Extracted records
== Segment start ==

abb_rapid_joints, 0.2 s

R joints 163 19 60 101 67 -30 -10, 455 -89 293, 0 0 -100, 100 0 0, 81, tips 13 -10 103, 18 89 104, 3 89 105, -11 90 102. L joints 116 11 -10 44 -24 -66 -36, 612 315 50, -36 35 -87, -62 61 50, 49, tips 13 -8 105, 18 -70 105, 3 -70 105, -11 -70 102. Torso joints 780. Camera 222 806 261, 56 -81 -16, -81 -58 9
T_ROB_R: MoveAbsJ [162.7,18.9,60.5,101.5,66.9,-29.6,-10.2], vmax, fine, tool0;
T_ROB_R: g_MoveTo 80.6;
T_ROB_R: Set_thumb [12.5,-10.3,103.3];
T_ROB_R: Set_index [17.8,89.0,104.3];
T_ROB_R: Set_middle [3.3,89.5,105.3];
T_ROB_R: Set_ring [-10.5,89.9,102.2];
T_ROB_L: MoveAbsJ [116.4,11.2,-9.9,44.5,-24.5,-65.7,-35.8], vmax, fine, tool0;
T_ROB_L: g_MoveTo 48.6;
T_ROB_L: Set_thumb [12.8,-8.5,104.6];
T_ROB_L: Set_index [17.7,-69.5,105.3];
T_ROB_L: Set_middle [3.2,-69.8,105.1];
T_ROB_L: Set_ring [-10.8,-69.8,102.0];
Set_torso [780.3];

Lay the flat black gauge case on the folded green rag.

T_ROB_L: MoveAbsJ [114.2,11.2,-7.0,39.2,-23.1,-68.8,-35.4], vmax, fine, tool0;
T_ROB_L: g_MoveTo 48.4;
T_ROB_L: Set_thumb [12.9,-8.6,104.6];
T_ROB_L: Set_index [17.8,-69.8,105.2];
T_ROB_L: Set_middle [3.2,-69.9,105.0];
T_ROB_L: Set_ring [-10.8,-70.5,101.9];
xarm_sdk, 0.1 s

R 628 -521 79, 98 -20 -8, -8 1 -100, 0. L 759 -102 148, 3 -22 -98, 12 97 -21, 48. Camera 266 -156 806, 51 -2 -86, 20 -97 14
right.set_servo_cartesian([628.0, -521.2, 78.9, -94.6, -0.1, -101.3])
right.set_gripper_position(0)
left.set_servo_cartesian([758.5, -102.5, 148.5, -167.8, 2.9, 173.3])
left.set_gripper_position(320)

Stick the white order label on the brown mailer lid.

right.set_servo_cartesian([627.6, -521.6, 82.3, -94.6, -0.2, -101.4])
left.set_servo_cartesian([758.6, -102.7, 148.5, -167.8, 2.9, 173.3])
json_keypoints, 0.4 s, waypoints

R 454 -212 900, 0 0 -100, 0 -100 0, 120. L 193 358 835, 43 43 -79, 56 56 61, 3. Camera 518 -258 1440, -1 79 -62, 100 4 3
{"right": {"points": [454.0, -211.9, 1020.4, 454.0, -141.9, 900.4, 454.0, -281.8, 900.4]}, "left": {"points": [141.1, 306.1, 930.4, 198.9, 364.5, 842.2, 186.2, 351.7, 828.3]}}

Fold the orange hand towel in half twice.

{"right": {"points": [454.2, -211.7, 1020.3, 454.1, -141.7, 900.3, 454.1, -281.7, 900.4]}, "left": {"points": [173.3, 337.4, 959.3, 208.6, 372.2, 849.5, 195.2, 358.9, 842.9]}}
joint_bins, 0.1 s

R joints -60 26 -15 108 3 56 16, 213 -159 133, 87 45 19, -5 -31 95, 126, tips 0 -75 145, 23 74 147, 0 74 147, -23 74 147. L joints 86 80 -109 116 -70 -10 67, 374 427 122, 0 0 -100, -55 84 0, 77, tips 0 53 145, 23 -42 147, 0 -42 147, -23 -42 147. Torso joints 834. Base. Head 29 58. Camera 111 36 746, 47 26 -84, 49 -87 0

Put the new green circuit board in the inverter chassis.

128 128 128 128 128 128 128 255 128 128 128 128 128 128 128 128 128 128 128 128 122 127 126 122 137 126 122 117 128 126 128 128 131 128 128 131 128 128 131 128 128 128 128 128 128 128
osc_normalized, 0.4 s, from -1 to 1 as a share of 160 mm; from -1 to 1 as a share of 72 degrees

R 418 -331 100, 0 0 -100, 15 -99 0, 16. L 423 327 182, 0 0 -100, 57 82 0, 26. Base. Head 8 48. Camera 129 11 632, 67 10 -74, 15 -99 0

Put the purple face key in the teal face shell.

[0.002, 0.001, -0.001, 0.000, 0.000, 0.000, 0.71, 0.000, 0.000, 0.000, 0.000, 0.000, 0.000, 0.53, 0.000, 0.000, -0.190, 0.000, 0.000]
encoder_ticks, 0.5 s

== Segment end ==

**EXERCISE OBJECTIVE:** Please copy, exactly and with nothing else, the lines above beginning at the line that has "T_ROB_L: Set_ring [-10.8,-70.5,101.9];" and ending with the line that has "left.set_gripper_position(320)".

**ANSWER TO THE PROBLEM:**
T_ROB_L: Set_ring [-10.8,-70.5,101.9];
xarm_sdk, 0.1 s

R 628 -521 79, 98 -20 -8, -8 1 -100, 0. L 759 -102 148, 3 -22 -98, 12 97 -21, 48. Camera 266 -156 806, 51 -2 -86, 20 -97 14
right.set_servo_cartesian([628.0, -521.2, 78.9, -94.6, -0.1, -101.3])
right.set_gripper_position(0)
left.set_servo_cartesian([758.5, -102.5, 148.5, -167.8, 2.9, 173.3])
left.set_gripper_position(320)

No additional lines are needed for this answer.